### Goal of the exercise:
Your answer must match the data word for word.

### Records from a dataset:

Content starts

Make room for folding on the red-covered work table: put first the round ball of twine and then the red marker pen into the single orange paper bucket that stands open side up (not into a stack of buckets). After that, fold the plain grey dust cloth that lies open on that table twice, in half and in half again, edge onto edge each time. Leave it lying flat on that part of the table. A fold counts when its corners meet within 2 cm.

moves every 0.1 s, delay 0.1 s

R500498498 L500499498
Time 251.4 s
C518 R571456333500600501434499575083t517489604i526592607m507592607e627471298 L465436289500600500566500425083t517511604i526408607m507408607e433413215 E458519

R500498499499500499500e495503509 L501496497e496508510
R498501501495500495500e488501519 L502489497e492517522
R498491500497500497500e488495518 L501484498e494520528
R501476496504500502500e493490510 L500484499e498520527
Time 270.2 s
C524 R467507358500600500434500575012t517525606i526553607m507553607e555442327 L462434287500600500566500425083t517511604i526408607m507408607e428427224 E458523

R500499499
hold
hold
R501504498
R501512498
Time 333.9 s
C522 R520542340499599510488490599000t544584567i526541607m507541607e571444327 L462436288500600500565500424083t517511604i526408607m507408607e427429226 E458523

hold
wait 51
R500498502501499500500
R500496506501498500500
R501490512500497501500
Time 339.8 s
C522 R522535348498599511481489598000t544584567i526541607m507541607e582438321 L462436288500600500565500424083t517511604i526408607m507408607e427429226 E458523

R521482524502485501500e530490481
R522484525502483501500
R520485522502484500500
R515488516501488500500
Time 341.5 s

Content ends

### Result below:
Make room for folding on the red-covered work table: put first the round ball of twine and then the red marker pen into the single orange paper bucket that stands open side up (not into a stack of buckets). After that, fold the plain grey dust cloth that lies open on that table twice, in half and in half again, edge onto edge each time. Leave it lying flat on that part of the table. A fold counts when its corners meet within 2 cm.

moves every 0.1 s, delay 0.1 s

R500498498 L500499498
Time 251.4 s
C518 R571456333500600501434499575083t517489604i526592607m507592607e627471298 L465436289500600500566500425083t517511604i526408607m507408607e433413215 E458519

R500498499499500499500e495503509 L501496497e496508510
R498501501495500495500e488501519 L502489497e492517522
R498491500497500497500e488495518 L501484498e494520528
R501476496504500502500e493490510 L500484499e498520527
Time 270.2 s
C524 R467507358500600500434500575012t517525606i526553607m507553607e555442327 L462434287500600500566500425083t517511604i526408607m507408607e428427224 E458523

R500499499
hold
hold
R501504498
R501512498
Time 333.9 s
C522 R520542340499599510488490599000t544584567i526541607m507541607e571444327 L462436288500600500565500424083t517511604i526408607m507408607e427429226 E458523

hold
wait 51
R500498502501499500500
R500496506501498500500
R501490512500497501500
Time 339.8 s
C522 R522535348498599511481489598000t544584567i526541607m507541607e582438321 L462436288500600500565500424083t517511604i526408607m507408607e427429226 E458523

R521482524502485501500e530490481
R522484525502483501500
R520485522502484500500
R515488516501488500500
Time 341.5 s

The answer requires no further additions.